Depois, também guiada pelo blog Destemperados, fui ao restaurante Azul Profundo almoçar. Pedimos umas entradinhas, pois não estávamos com muita fome, mas tudo é  muito gostoso. O cardápio foi: pisco sour, lógico, machas a la parmesana e empanadas de camarão e queijo. Estava muito bom, mas o serviço é meio confuso. Os garçons te “abandonam” na mesa, ficam fazendo outras coisas e você fica precisando caçá-los para fazer pedido. Não sei se é por que não tinha quase ninguém no dia, mas foi bagunçado.


 
Depois fomos até o Patio Bela Vista, lá do ladinho, e tomamos um café com bolo (torta Lucena – tradicional do Chile, que parece um bolo de rolo, mas com recheio de doce de leite – muito boa!)

 
Próxima parada foi o museu de Bellas Artes de Santiago. Achei legal, a construção bonita, mas as obras em si não gostei tanto. O de Buenos Aires é infinitamente melhor, na minha opinião.
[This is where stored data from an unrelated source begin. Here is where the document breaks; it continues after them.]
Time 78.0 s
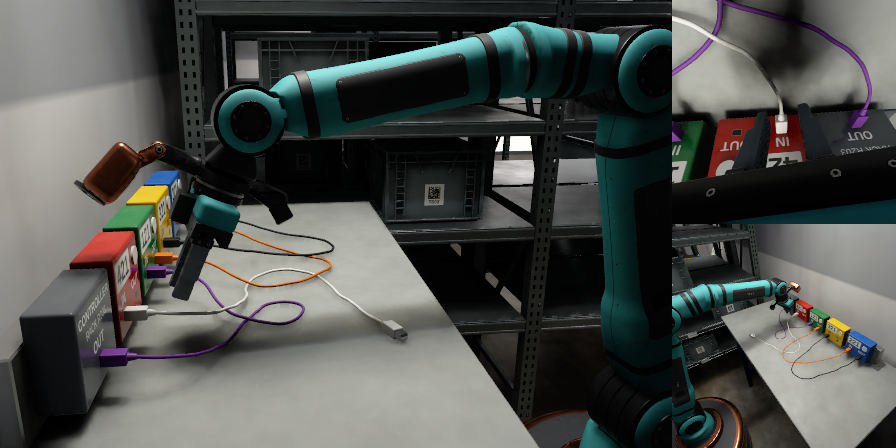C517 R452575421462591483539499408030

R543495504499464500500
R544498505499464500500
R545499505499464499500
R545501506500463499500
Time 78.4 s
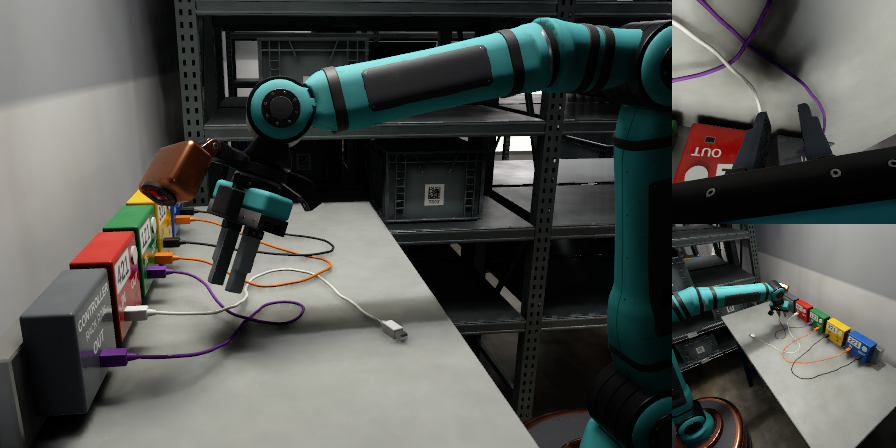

Já era de tardinha e fomos para hotel descansar um pouco e tomar banho. De noite, fomos ao shopping Costanera Center, que é perto do hotel, dar uma volta (tem muuuuita loja!, mas não compramos nada) e jantar uma coisinha fast food mesmo.

sábado, 21 de janeiro de 2017

ROTEIRO CORRERIA PELO CHILE - DIA 1:


Aproveitei umas milhas que eu tinha e lá fui eu de novo para o Chile, tirar a má impressão que tinha. Agora por 3 dias no calor, pra ver o máximo de coisa possíveis!!!

Realmente, quando fui em 2015, fui no frio pra ver neve, e a neve não caiu L. Primeiro passo pra desgostar de um lugar: criar expectativas que não se concretizam.

Agora, fui especificamente para visitar as casas do Pablo Neruda, que não deu tempo de ver da outra vez, porque tinha que ser visita com hora marcada e agora não precisa mais, você chega e entra. Resultado: sucesso total! Voltei feliz de vida de ter visitado esse país!
 
(vista da Cordilheira pelo avião - pra mim, o jeito mais lindo de vê-la)
 
DIA 1: IDA A Santiago.

Pegamos um voo que chega com dia ainda claro e foi ótimo. Chegamos 16.55h, fomos pro hotel (Ibis Providência – pra mim, no melhor ponto de Santiago, perto do metrô Manuel Montt). Check in feito, malas no hotel, só coloquei uma bermuda porque estava muito calor e fomos pegar um metrô até o Cerro Santa Lucia. Andamos um pouco e voltamos para tomar um banho.

 
 


Dessa vez, queria visitar uns restaurantes mais chiquetosos, então fomos jantar no “Aqui esta Coco”, pra muitos blogs, o melhor do Chile. O lugar é bem legal, charmoso. Não marcamos hora, estava bem cheio, mas estávamos em 2 pessoas só e tinha uigar. Ficamos na adega, que tem mesas para refeição, e achei bem legal. Pedimos empanadas de frutos do mar e congrio ao pil pil – sugestão do Blog Destemperados, e amei a comida. Uma experiência mesmo, muito legal. O restaurante é sofisticado, mas a conta deu mais ou menos R$250,00 pra 2 pessoas, com entrada, pisco sour (claro), prato principal, água, taça de vinho branco. Achei bem ok, já que pra ir no boteco aqui no BRA tomar cerveja, comer batata frita e uma porção, quase gasto isso.